Stomatological Hospital and State Key Laboratory of Pharmaceutical Biotechnology, Nanjing University, Nanjing, China.
J Cell Physiol. 2010 Jun;223(3):610-22. doi: 10.1002/jcp.22052.
The objectives of this study were to investigate the early response to mechanical stress in neonatal rat mandibular chondrocytes by proteomic analysis. To evaluate its molecular mechanism, chondrocytes were isolated and cultured in vitro, then loaded mechanical stress by four-point bending system on different patterns. Morphological observation, flow cytometric analysis, and MTT assays indicated that 4,000 microstrain loading for 60 min was an appropriate mechanical stimulus for the following proteome analysis, which produced a transient but obvious inhibitory effect on the cell cycle. Therefore, we took a proteomic approach to identify significantly differential expression proteins in chondrocytes under this mechanical stress. Using 2-DE and MALDI-TOF, we identified seven differentially expressed proteins including the MAPK pathway inhibitor RKIP, cytoskeleton proteins, actin and vimentin, and other selected proteins.
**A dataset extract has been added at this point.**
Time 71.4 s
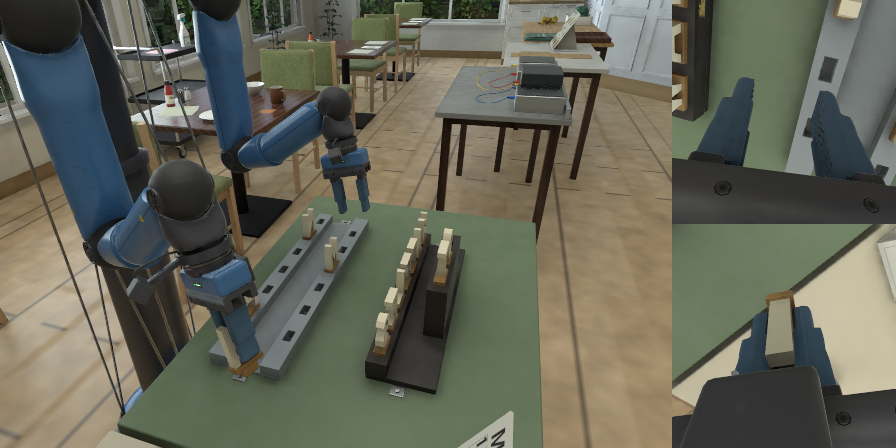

Some differentially expressed proteins were validated by both Western blot analysis and fluorescent staining of cytoskeleton at different loading times. The vimentin and RKIP responsive expression were also proven in vivo in oral orthopedic treatment rats, which was in line with the result in vitro. The histological changes in cartilage also showed the inhibition effect. Furthermore, the expressional level of phosphorylated ERK was increased, which demonstrates the changes in MAPK activity. Taken together, these data indicate that mechanical stress resulted in vimentin expression changes first and then led to the subsequent changes in actin expression, MAPK pathway regulated by RKIP and heat shock protein GRP75. All those changes contributed to the cytoskeleton remolding and cell cycle inhibition, finally led to condylar remodeling.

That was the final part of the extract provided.